Le conseil, après délibération, considère qu'il faut dédommager les propriétaires, et demande que cet avis soit transmis au sous-préfet.


Le conseil municipal de la commune de St Martin Lis, convoqué par Mr le maire, et réuni au lieu des séances, en session extraordinaire, en vertu de la lettre de Mr le sous préfet de l'arrondissement du 23 du courant.
Présents Mr Thomas Marcerou, Grégoire Marcerou, François Vaquié, Léon Marcerou, Marc Marcerou vieux, Jean Baptiste Marcerou, François Pierre Marcerou, Laurent Marcerou et Joseph Marcerou.

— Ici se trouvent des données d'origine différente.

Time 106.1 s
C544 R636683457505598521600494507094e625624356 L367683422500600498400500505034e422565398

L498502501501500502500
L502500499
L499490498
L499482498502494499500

Mr le maire a donné lecture de la lettre prémentionnée, et invite le conseil à fixer son attention sur toutes les dispositions qu'elle renferme, qui sont précisées dans la loi du 21 mai 1836 qui traite des réparations et entretiens des chemins vicinaux, et de leur conversion en grande communication lorsque l'importance en est reconnue ; telle a été celle de l'embranchement des limites de l'Aude dans la commune de Puilaurens, à celle du même département dans celle de Lafajole avec la description de toutes les autres rapportées par Mr l'agent voyer de l'arrondissement. Le tracés de cette direction se prolonge par une ligne dont le principe est établi à environ cent mètres du moulin à scier de Madame Rougé, prenant sa fin à une pièce de terre en nature de culture appartenant au sieur François Pierre Marcerou. Par cet ordre ces deux derniers, ainsi que plusieurs autres propriétaires de cette commune sont tenus de faire abandon ["sans indemnité" rayé] de certaines parcelles de leurs biens sis sur les locaux nécessaires à l'établissement de ce même chemin.
Ce projet donnant lieu à recevoir des personnes intéressées, un engagement souscrit de leur sacrifice sur la classification et ouverture de chemin dont sagit, j'ai à cet effet ouvert ["à cet effet" redit une 2ième fois] un registre, au secrétariat de la mairie, lequel résulte, qui vu l'état de détresse et la très modique consistance des biens jouis par les dénommés dans le rapport de Mr l'agent voyer, aucun d'eux est hors des moyens de faire une concession ["abandon" rayé] gratuite du terrain à eux appartenant, moins encore la confection en tout ou en partie des chemins sur la propriété abandonnée, ni un versement pécuniaire ce que tous autres habitants n'ont point aussi fait dans ce dernier(?). Mr le maire expose néanmoins, qui quoi que le projet de ce chemin de grande communication ne soit hors de toute utilité à la commune, en ce que l'industrie des habitants ne les appelle point dans aucune des contrées désignées dans le rapport prémentionné, il serait cependant avantageux que ce plan reçut son exécution, pour l'utilité publique, et que dans ce dernier cas il invite le conseil à délibérer et donner son avis.
Le conseil municipal, ouï l'exposé de Mr le maire,
Considérant que les motifs qui donnent lieu aux habitants de cette commune de ne point faire la concession gratuite des terrains à eux appartenant, pour établir le chemin de grande communication de La Fajole à Puilaurens, n'ont d'autre mobile que ceux de leur détresse, et le maintien de leurs possessions, pour n'en jouir que d'un très petit nombre,
Considérant néanmoins, eu égard à l'utilité publique, laquelle est étrangère, ainsi que Mr le maire l'expose, aux habitants de cette commune, que s'il y avait possibilité de dédommager les parties interessées dans la perte de leurs propriétés au prorata du terrain à occuper par ce même établissement, ce serait avec satisfaction que l'exécution en serait ouï,
D'après ce résumé le conseil invite Mr le maire de transmettre cette délibération à Mr le sous-préfet, ainsi que le cahier par lui ouvert au secrétariat de la mairie, pour lui justifier que les causes de la non concession gratuite des terrains, et autres sacrifices de la part de leurs propriétaires, sont tout à fait étrangères à l'insoumission, et qu'elles ne sont dues qu'à des besoins manifestes.
Délibéré à St Martin Lis, les jour, mois et an ci-contre.